Diomande se une al Real Madrid: listo para morir por Mourinho
El nuevo fichaje récord del Real Madrid ya ha puesto voz a su sueño. Diomande, extremo de 19 años y una de las grandes irrupciones del fútbol europeo, habló por primera vez como jugador blanco y no escondió el vértigo que le provocó la llamada del club.
“Fue como un sueño porque no hay club más grande”, confesó en declaraciones a SportyTV. “Desde el momento en que me enteré, no podía dormir. No me lo creía. Hablé con Juni [Calafat] y luego hablé con el míster. Me sorprendió porque hablaba francés”.
Orgullo, ambición y un vestuario de estrellas
El marfileño llega a un vestuario de galácticos, con nombres como Kylian Mbappé y Jude Bellingham marcando el paso. El contexto intimida. Él, no.
Se define orgulloso, pero con los pies en el suelo. “Estoy orgulloso y feliz porque he hecho realidad mi sueño”, subrayó. Sabe dónde ha caído, sabe lo que se le va a exigir y aun así sonríe. No se esconde.
La huella de Mourinho en el fichaje
Detrás de su decisión hay un nombre propio: José Mourinho. El técnico portugués, de regreso al banquillo blanco, se volcó para que el joven extremo se sintiera imprescindible antes incluso de firmar.
“Mourinho se levantó a las 5 de la mañana para hablar conmigo. Eso significa que es importante”, reveló Diomande. Ese gesto le marcó. “Cuando te llama el Madrid, no puedes decir que no, así que dije: ‘Si me quieren, ahí estaré’”.
El primer cara a cara terminó de sellar la conexión. “Nada más llegar me dijo: ‘Te prometí que ibas a formar parte de mi equipo y aquí estás’. Y yo le dije: ‘Estoy feliz de trabajar contigo porque eres el mejor’”, recordó el jugador. “Puedo aprender mucho de él; es el entrenador adecuado para seguir mi desarrollo. Estoy preparado para morir por él”.
Un mensaje contundente para un técnico que siempre ha exigido compromiso absoluto.
Mourinho rebaja el foco… pero se rinde al talento
El portugués, sin embargo, quiso matizar su papel en la operación. En una entrevista aparte dejó claro que no llegó pidiendo nombres.
“No, no pedí a nadie”, afirmó al ser preguntado por el fichaje. “Llegué sin exigir ni un solo jugador, habiendo analizado bien la plantilla y sabiendo exactamente lo que quería que pasara”.
La oportunidad, simplemente, era demasiado buena.
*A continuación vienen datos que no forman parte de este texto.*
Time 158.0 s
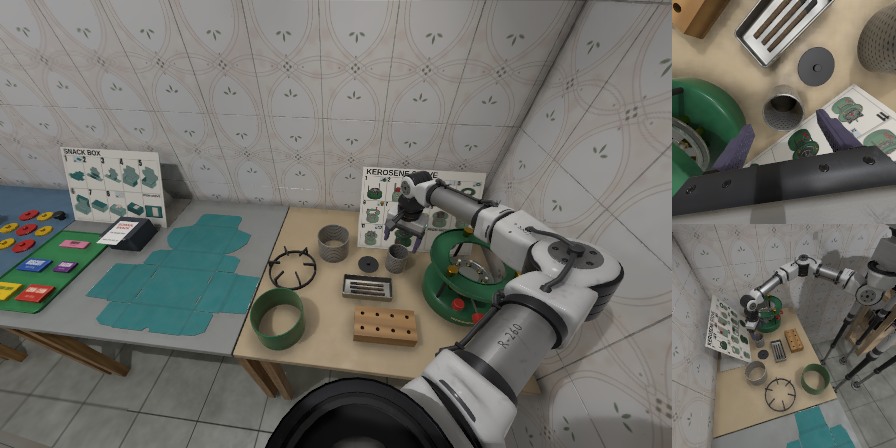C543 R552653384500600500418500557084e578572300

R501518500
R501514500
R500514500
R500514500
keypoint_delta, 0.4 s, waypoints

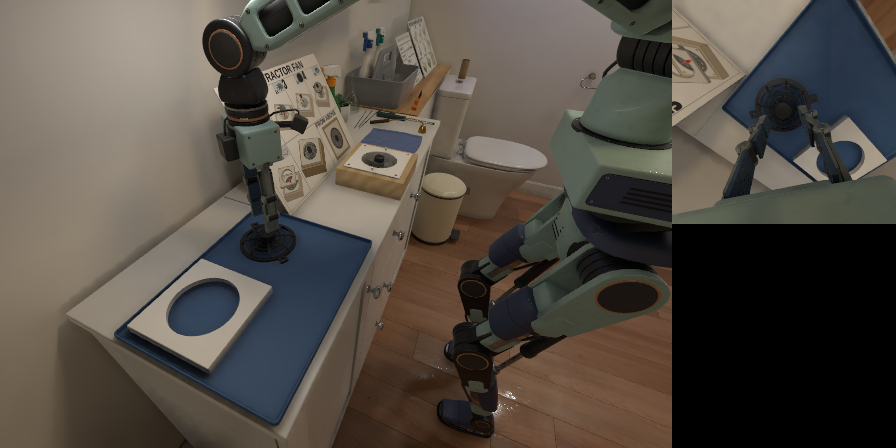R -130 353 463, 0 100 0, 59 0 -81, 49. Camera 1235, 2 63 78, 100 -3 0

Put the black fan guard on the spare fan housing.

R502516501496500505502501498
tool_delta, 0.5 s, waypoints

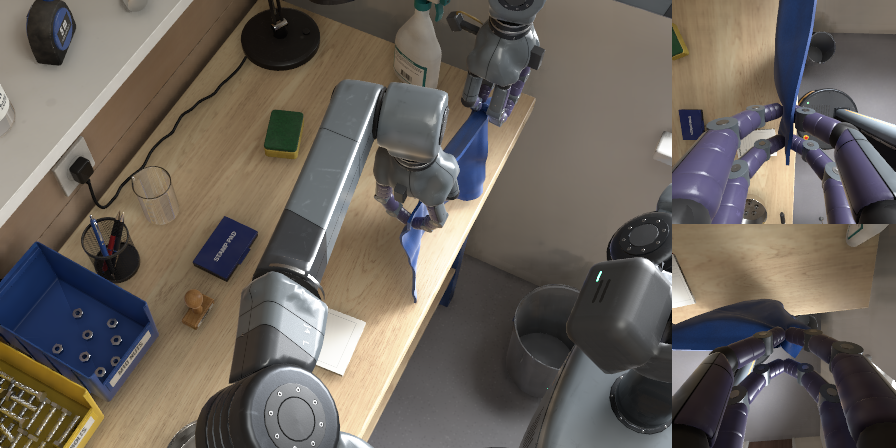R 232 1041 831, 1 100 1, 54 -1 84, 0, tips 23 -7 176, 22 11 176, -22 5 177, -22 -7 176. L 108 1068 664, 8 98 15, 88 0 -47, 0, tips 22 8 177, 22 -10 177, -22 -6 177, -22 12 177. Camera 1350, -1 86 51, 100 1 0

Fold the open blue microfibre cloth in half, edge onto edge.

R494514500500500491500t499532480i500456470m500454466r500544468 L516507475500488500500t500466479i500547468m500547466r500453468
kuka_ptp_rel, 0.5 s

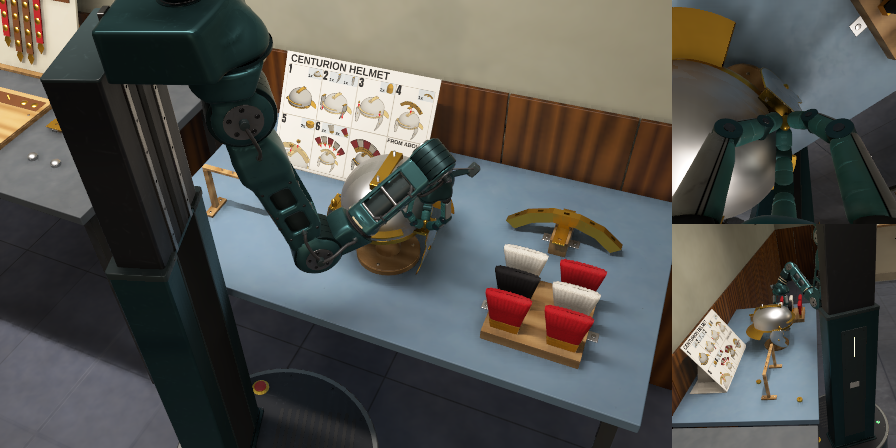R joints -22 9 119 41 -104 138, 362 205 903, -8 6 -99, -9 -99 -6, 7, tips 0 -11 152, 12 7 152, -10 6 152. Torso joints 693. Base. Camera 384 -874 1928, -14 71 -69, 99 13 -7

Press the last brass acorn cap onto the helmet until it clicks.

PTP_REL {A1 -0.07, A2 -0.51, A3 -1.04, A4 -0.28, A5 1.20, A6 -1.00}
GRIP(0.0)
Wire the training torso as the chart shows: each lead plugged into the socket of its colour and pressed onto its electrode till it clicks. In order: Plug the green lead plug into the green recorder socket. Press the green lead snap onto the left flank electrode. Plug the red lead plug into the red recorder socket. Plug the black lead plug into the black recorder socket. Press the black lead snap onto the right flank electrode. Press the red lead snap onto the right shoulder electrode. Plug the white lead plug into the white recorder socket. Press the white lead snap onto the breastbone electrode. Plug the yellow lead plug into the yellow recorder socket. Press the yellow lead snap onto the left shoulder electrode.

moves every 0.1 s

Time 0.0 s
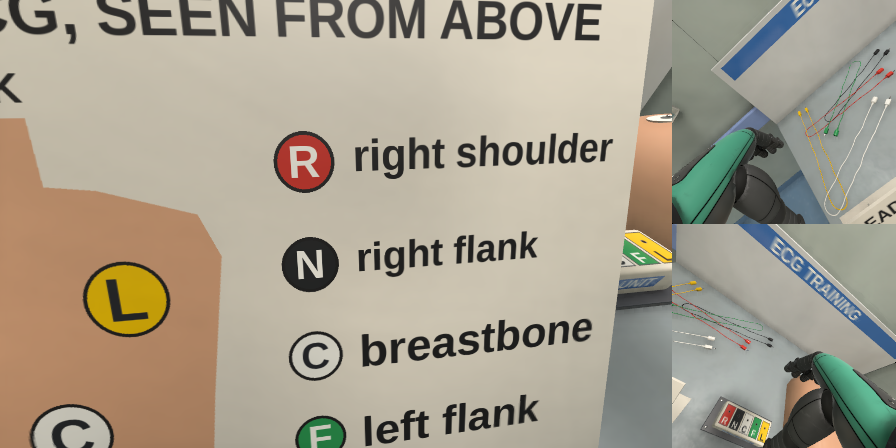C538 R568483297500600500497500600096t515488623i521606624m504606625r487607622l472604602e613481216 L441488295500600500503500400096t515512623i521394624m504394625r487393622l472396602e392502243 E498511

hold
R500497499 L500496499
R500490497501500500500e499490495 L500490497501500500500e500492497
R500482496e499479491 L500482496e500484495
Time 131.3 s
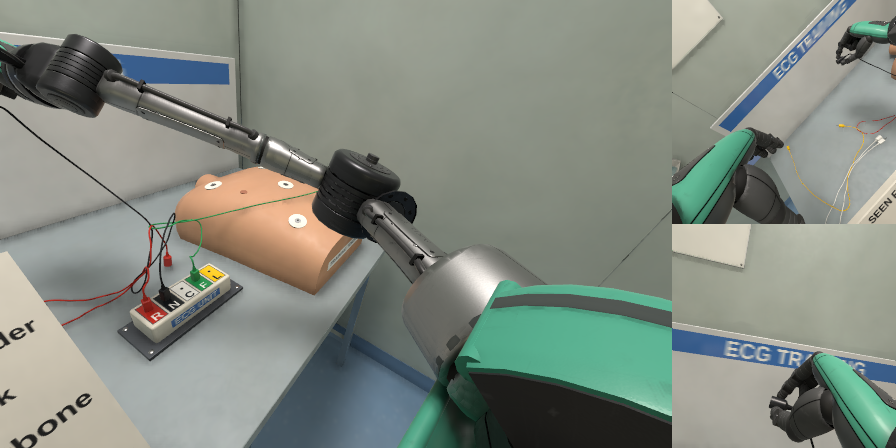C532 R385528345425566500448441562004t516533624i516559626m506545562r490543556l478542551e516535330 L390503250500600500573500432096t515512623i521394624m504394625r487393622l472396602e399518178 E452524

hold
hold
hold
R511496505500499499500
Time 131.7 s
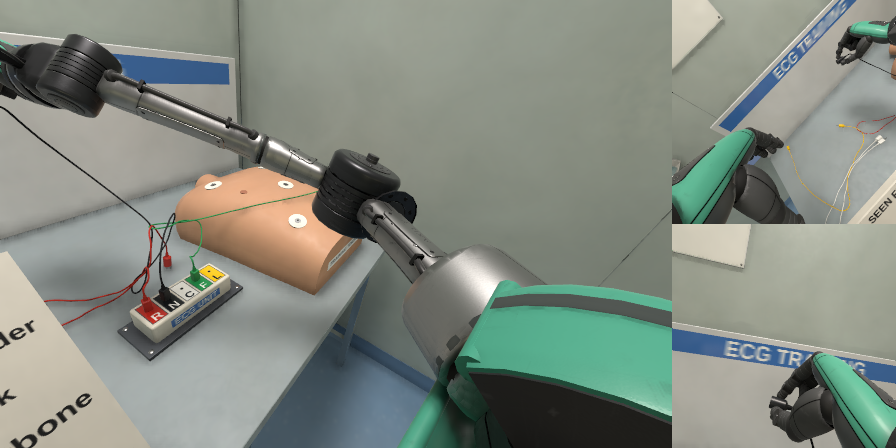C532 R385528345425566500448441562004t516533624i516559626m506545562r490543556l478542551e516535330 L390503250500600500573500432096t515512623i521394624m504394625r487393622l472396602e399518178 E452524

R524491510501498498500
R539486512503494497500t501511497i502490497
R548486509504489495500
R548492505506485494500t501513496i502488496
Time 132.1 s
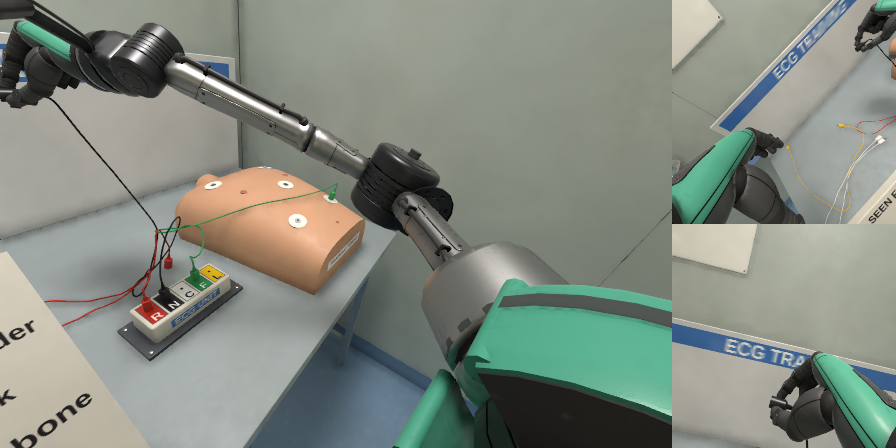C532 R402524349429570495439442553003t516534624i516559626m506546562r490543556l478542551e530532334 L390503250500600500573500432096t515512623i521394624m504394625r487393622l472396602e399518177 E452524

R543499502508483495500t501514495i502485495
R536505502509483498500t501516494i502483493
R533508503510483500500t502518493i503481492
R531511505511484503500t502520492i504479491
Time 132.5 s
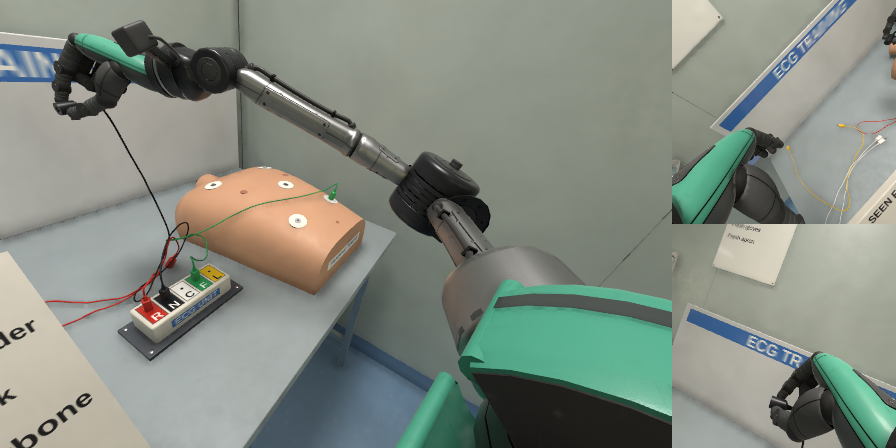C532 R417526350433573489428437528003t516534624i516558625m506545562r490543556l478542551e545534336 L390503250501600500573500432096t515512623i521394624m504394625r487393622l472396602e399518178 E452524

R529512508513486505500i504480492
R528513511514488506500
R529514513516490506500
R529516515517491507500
Y el club se la puso sobre la mesa.
“Encontrar un jugador de banda como Diomande, rápido, agresivo y que pueda jugar en las dos bandas no es fácil, es increíblemente difícil”, admitió Mourinho. “Si a eso le sumas que es joven, que tiene margen para desarrollarse y muchos años por delante en el Real Madrid… cuando surgió esa oportunidad, no quise entrar en si costaba 120, 80, 40 o 20 millones”.
El mensaje es claro: no lo pidió, pero lo bendice. Y lo ve como una pieza de largo recorrido.
Del Leganés al templo blanco
El camino de Diomande hacia el Bernabéu tiene un punto casi poético. Su debut profesional se produjo precisamente en el coliseo blanco… pero con la camiseta del Leganés.
“Es cosa de Dios. Creo mucho en Dios”, explicó. “Ha sido bastante una coincidencia. Solo quiero disfrutar cada día”.
De aquel partido guarda una imagen que hoy parece sacada de un guion: “De ese encuentro recuerdo que intercambié la camiseta con Mbappé, y hoy estamos en el mismo vestuario riéndonos juntos”. El círculo se ha cerrado. “Nunca olvidaré al Leganés porque fue el único club que me dio la oportunidad de mostrar mi calidad”.
Ahora vuelve al mismo césped, pero como apuesta multimillonaria del club más grande del mundo. Otra dimensión, mismo escenario.
Un arma más para un Real Madrid voraz
La polivalencia de Diomande ilusiona al club y al cuerpo técnico. Puede aparecer por las dos bandas, atacar el espacio, encarar, morder en la presión. Un perfil que el propio Mourinho definió como escaso en el mercado y que encaja de lleno en un Real Madrid que quiere mandar en LaLiga y en Europa.
Llega joven, llega hambriento, llega dispuesto a dejarse la piel por el entrenador que se levantó de madrugada para convencerle. El resto, a partir de ahora, se escribirá en el césped del Bernabéu.